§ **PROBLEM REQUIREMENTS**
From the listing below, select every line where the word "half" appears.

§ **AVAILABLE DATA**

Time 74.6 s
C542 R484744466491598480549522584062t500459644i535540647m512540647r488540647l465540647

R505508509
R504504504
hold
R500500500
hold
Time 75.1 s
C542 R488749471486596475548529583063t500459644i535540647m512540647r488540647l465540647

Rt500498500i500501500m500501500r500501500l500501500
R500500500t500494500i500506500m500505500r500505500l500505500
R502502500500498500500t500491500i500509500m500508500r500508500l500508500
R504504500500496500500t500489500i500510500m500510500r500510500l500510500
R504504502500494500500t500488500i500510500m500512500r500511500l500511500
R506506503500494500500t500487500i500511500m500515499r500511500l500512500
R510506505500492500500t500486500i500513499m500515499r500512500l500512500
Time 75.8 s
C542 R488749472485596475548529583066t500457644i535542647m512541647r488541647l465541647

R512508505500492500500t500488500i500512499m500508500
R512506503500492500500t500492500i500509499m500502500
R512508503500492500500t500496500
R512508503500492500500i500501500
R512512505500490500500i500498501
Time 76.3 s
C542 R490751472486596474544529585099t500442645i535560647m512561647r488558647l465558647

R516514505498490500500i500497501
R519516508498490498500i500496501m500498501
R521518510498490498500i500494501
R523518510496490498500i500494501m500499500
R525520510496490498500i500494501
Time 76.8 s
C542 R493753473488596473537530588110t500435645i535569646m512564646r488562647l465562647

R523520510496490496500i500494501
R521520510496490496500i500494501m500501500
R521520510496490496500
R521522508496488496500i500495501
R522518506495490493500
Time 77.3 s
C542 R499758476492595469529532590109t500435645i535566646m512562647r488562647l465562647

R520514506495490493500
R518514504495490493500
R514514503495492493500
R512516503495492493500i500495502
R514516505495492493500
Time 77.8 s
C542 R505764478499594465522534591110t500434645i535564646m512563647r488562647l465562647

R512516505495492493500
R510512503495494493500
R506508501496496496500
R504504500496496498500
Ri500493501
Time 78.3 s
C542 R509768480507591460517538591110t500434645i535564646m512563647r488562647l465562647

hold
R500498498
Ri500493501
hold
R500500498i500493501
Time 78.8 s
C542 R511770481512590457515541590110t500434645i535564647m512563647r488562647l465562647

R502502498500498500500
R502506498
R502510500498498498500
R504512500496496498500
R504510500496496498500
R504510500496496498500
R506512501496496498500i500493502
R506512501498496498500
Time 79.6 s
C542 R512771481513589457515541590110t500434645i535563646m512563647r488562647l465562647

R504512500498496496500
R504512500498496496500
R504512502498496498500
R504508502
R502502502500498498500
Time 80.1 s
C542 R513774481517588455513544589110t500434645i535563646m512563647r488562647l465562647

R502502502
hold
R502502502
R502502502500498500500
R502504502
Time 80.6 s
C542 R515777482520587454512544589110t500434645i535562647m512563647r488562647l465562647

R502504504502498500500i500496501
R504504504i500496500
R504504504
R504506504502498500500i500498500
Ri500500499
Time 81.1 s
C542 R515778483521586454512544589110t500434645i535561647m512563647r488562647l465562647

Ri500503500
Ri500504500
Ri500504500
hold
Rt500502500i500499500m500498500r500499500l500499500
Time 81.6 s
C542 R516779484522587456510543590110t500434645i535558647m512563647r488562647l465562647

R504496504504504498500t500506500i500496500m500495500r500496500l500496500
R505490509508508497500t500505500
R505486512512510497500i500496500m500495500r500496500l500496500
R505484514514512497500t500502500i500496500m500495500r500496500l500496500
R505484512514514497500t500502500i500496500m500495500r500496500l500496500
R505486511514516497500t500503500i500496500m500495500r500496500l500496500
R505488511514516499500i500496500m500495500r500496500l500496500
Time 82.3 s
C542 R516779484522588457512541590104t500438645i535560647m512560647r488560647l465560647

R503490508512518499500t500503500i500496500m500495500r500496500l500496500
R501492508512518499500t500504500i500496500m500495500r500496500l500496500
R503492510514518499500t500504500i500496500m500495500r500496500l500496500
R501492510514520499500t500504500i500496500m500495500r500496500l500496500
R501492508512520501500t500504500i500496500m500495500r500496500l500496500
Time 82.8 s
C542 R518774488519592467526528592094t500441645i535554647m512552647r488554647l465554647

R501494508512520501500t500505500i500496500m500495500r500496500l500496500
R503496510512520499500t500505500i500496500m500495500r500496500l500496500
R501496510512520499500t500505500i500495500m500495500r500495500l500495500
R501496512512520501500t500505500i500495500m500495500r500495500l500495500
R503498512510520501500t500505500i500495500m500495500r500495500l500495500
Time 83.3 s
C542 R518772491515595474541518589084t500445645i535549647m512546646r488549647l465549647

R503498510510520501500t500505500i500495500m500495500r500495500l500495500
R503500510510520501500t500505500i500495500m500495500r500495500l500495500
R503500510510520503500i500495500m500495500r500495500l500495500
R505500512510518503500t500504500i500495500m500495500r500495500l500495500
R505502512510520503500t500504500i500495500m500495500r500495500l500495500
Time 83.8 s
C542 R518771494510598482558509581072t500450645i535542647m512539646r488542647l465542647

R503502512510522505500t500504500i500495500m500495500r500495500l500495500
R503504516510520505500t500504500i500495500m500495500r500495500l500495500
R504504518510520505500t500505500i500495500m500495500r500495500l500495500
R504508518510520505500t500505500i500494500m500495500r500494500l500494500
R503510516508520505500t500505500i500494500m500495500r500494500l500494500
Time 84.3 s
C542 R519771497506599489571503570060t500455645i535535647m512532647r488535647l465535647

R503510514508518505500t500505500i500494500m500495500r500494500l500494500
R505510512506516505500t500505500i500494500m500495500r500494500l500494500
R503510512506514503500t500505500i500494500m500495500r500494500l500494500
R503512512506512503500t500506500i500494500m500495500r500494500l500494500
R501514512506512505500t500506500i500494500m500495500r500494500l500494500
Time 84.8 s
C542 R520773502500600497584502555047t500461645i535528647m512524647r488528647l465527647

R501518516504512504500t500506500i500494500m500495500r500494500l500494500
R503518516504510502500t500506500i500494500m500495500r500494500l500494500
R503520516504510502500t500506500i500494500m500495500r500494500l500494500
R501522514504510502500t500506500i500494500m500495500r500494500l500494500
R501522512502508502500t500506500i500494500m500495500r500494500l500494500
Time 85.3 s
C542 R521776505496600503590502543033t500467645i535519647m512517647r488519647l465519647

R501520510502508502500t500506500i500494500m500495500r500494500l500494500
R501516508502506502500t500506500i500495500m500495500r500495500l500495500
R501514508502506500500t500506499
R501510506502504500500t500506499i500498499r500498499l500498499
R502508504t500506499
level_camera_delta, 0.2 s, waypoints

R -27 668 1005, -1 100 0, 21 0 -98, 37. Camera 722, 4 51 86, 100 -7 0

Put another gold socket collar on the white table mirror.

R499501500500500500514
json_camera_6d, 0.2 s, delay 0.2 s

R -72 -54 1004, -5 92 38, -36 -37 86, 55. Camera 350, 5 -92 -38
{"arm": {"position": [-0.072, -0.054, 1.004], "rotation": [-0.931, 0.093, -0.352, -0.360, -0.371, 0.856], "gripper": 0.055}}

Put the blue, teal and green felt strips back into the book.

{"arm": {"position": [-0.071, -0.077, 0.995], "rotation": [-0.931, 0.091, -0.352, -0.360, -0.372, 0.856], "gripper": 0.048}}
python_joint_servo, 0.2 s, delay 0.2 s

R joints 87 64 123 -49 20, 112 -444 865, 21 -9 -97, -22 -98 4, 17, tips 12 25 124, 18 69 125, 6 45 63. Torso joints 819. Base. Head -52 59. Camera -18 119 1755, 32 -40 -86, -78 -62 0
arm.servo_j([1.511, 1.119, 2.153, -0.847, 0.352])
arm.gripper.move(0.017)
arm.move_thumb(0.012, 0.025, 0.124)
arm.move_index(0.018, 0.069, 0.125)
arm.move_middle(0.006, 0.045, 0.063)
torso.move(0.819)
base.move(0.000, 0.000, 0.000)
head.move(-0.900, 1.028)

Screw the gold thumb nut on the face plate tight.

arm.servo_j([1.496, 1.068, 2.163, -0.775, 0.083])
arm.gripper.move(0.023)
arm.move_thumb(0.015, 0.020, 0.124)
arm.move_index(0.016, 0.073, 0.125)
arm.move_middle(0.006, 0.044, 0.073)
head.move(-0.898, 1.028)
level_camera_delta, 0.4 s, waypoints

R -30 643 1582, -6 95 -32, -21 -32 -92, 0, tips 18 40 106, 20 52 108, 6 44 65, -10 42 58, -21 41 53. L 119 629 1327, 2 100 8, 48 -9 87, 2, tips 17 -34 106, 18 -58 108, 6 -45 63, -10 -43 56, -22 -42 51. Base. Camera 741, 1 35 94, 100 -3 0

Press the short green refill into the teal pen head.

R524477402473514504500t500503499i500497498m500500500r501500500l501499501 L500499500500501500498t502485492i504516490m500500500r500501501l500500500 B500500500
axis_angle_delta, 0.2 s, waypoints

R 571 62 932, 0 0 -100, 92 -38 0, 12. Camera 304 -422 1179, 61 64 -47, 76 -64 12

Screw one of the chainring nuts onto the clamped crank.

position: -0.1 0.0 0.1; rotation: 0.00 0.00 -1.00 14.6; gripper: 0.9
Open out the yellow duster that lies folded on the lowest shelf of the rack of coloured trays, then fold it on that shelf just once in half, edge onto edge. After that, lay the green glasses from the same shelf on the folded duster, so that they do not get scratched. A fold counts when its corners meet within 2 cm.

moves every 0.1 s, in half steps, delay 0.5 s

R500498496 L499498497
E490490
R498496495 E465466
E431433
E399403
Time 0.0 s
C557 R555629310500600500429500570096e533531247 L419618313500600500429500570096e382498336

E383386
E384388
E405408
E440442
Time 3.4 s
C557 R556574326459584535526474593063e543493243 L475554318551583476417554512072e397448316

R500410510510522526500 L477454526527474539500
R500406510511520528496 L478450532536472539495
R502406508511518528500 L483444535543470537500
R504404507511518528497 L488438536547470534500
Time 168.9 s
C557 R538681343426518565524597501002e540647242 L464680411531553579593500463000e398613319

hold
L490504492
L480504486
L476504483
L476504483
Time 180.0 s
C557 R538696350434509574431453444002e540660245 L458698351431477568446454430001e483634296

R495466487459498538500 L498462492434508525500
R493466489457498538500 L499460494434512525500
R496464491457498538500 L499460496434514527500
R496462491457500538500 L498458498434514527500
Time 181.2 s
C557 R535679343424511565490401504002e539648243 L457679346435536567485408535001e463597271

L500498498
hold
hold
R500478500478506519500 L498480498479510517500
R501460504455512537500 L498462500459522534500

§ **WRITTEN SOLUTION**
Open out the yellow duster that lies folded on the lowest shelf of the rack of coloured trays, then fold it on that shelf just once in half, edge onto edge. After that, lay the green glasses from the same shelf on the folded duster, so that they do not get scratched. A fold counts when its corners meet within 2 cm.
moves every 0.1 s, in half steps, delay 0.5 s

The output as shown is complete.